Native <fieldset> + <legend> per vector. <input type="radio"> + <label> for answer-options. Keyboard-accessible. Focus-visible outline. Color-blind-safe palette for risk-bands (uses navy/silver/gold not red/yellow/green per strict palette). Screen-reader-friendly disclaimers about diagnostic-not-clinical-diagnosis nature.

23 · SEO saturation

URL: /toolkit/founder-burnout/. Canonical. OG. Twitter. Sitemap. IndexNow on edit. SoftwareApplication schema. Per-vector breakouts at /toolkit/founder-burnout/{vector}/ provide indexable surface for vector-specific queries (ramping in v149.x+). Robots.txt no-index for any per-respondent result URL (privacy-design).

24 · Extensibility

To add a 15th vector: append to data/atlas-founder-burnout.php $vectors array with required fields (id, name, question, scoring-bands, thresholds, remediation-template). Engine auto-picks up. Total ship: ~30 min including handwritten remediation-template prose.

Eight dev intents

25 · Who maintains

Joint maintenance. Vector-set edits are bilateral. Remediation-template prose handwritten per vector (currently 14 unique paragraphs ~1,800 words). Reviewed annually as founder-mental-health research evolves. Not maintained as clinical content (explicitly wellness-screening framing).

26 · What tech stack

Tech: PHP 8.3 + vanilla JS. Helpers: ajg_atlas_burnout_vectors(), ajg_atlas_burnout_compute(), ajg_atlas_burnout_remediation_template(). No external API. No persistent storage of respondent answers (privacy-design).

27 · When to refresh

Annual vector-set review. Remediation-template refresh as new patterns emerge from founder-mental-health research + peer-conversations.
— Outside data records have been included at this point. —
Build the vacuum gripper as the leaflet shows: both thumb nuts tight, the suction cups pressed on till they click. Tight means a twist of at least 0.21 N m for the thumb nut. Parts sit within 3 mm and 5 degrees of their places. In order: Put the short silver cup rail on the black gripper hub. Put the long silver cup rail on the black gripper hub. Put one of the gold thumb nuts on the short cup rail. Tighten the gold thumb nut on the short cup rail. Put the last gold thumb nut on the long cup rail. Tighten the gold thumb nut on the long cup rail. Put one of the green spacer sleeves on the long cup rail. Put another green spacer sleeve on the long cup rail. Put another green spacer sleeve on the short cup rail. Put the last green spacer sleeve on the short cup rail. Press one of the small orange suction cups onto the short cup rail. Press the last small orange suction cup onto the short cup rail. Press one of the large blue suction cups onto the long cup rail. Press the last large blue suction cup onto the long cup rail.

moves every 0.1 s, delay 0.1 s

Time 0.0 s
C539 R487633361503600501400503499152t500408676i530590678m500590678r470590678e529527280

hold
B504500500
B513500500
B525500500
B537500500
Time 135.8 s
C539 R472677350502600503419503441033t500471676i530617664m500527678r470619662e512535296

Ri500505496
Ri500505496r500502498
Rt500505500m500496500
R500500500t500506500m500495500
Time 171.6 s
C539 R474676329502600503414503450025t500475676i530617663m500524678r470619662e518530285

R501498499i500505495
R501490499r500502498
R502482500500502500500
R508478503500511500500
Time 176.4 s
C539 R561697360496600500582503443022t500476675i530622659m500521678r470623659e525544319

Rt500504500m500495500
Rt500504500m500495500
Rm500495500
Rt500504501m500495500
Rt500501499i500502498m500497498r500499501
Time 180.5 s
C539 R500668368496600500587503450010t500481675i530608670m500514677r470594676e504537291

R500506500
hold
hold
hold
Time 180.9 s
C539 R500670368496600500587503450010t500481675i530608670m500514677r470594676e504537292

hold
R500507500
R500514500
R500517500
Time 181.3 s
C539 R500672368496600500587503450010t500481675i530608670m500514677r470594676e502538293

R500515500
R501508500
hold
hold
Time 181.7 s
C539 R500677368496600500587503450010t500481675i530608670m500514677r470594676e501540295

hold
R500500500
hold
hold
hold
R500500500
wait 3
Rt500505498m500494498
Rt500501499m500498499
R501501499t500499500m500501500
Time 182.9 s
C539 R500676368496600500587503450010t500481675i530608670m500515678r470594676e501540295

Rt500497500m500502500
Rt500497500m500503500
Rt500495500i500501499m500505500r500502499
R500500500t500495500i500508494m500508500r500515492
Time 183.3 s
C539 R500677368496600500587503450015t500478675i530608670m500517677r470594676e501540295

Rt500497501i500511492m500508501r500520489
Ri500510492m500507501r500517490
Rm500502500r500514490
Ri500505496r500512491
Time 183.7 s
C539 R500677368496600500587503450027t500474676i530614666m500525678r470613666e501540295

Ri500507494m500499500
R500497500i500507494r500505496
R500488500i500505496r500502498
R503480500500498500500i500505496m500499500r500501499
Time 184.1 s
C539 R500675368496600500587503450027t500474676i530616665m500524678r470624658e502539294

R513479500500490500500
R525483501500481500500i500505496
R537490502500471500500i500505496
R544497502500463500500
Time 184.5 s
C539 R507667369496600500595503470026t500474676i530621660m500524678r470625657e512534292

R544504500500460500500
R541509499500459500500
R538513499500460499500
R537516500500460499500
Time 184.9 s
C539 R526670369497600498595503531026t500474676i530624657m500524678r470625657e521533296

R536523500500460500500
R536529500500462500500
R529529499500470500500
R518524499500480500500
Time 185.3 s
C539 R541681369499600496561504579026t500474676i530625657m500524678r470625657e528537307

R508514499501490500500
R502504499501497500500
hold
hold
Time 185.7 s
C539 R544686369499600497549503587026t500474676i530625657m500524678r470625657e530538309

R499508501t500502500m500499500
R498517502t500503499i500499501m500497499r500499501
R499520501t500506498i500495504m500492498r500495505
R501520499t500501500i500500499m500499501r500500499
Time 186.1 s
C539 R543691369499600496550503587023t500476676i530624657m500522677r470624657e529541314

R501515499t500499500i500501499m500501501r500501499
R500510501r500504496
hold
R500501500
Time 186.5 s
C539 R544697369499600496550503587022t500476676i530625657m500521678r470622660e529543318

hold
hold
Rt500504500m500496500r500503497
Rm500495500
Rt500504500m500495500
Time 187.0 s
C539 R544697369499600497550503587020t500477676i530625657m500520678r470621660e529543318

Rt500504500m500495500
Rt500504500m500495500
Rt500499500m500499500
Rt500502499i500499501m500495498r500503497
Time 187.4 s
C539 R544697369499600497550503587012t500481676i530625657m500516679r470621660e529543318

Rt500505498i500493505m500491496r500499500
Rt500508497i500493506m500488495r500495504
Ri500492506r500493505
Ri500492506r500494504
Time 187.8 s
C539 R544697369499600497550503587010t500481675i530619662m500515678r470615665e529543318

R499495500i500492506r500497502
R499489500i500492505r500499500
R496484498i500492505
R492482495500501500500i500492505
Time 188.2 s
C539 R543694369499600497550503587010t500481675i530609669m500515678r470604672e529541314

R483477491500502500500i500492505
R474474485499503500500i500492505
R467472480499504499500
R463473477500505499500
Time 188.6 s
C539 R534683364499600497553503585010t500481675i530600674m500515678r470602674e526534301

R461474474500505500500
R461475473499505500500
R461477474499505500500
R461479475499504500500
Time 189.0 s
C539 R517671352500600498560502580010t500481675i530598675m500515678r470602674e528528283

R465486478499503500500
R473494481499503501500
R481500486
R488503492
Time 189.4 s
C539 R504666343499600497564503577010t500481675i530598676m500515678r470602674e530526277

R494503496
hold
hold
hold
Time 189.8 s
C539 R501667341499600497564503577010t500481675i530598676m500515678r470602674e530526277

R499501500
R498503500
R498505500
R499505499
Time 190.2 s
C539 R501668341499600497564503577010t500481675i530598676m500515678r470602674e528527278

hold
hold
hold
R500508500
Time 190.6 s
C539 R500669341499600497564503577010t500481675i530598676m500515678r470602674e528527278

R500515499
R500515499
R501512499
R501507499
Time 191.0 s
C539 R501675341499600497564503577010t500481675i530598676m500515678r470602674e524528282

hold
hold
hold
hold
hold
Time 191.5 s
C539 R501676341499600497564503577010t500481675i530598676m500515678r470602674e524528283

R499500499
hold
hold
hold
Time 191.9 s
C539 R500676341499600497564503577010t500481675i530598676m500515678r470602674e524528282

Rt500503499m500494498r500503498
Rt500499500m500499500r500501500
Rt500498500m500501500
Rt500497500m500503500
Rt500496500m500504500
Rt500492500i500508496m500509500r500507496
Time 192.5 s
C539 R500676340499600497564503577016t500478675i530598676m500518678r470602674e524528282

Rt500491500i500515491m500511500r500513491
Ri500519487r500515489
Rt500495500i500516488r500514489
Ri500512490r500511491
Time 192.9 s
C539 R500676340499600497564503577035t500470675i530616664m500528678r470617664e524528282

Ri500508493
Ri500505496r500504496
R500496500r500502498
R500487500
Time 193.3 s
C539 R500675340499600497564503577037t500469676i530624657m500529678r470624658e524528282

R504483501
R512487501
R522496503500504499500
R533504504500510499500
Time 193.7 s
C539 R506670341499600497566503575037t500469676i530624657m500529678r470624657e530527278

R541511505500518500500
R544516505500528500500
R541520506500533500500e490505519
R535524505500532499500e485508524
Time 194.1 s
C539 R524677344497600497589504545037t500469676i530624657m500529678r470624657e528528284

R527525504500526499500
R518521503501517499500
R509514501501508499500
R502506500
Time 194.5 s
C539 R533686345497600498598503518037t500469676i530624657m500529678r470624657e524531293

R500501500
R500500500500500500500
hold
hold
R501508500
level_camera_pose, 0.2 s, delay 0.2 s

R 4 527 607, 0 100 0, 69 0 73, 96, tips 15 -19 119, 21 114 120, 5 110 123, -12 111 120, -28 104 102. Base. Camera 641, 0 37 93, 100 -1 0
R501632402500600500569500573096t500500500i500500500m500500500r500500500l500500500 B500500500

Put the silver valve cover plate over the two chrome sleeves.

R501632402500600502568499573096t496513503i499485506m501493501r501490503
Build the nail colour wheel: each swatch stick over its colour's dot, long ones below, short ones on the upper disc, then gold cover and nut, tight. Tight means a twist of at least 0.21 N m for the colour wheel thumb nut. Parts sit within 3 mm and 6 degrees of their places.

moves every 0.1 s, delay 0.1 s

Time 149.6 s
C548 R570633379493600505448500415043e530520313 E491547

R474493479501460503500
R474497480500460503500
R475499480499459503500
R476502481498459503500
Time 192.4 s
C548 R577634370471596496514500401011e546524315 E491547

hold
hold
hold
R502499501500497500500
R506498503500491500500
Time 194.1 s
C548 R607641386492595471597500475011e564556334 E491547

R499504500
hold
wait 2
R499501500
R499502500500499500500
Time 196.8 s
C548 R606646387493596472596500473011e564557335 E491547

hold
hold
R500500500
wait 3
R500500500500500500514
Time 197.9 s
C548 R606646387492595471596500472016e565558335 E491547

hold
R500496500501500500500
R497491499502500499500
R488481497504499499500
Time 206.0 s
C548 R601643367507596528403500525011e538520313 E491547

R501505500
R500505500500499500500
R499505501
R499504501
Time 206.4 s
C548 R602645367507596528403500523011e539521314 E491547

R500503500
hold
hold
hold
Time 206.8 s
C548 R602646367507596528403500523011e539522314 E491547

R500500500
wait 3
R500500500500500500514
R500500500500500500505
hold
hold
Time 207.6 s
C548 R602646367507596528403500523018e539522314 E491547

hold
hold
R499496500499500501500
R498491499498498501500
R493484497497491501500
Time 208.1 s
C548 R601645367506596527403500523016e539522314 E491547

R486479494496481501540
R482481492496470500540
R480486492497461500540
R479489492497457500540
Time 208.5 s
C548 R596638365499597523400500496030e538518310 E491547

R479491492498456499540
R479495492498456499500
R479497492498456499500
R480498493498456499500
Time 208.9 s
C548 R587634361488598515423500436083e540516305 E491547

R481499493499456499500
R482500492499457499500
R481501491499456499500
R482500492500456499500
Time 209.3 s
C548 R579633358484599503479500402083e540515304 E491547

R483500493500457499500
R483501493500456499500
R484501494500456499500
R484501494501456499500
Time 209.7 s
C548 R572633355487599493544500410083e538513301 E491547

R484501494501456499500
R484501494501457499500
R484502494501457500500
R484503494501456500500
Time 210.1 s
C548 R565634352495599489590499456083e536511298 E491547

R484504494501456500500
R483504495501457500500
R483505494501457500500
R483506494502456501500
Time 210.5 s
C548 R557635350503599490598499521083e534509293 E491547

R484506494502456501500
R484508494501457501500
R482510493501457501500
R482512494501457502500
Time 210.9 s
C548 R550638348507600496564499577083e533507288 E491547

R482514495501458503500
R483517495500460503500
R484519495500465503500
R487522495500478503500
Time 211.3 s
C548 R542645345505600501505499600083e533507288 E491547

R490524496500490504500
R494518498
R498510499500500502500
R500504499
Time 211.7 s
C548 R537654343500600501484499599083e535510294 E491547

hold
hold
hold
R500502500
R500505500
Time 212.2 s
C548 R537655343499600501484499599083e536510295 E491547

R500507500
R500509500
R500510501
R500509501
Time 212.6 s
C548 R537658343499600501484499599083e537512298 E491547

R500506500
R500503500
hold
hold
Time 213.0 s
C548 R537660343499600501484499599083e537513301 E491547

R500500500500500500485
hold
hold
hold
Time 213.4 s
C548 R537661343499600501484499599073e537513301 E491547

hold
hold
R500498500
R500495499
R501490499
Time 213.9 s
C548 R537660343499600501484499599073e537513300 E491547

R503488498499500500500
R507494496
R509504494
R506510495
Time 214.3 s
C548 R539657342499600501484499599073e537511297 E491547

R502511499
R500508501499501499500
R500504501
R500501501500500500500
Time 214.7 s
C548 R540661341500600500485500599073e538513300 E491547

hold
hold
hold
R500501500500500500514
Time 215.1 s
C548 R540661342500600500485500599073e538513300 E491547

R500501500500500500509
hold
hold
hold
IndexNow on edit.

28 · Where in codebase

Code: data/atlas-founder-burnout.php, includes/atlas-founder-burnout-engine.php, includes/atlas-burnout-narrative.php, toolkit/founder-burnout.php (page).

29 · Why this approach

Why no persistent storage of respondent answers: privacy-sensitive content (mental-health adjacent). Per-respondent results computed in-browser from sessionStorage only; no server-side persistence. SO #14 (zero APIs at runtime) reinforces this; no analytics on per-respondent answer patterns.

30 · Which dependencies

Critical: atlas-founder-burnout.php (14-vector schema), atlas-founder-burnout-engine.php helpers, atlas-burnout-narrative.php prose. Optional: per-vector PDF deep-dives (with explicit disclaimers about wellness-vs-clinical), peer-case-study links.

31 · Whose responsibility

Same ownership. Vector-set verified against published founder-mental-health literature (Founders Mental Health Pledge, FMHP research, longitudinal-burnout-survey data, founder-podcast burnout-recovery interviews). Remediation-prose framed as wellness-suggestion not clinical-recommendation.

32 · How to extend

To extend with a partner-feedback variant: (1) define partner-observation question-set parallel to founder-self-report; (2) add paired-completion flow (similar to cofounder-fit pattern); (3) compute divergence between self-report and partner-observation. Total ship: ~3-4 hours including handwritten partner-prompt prose.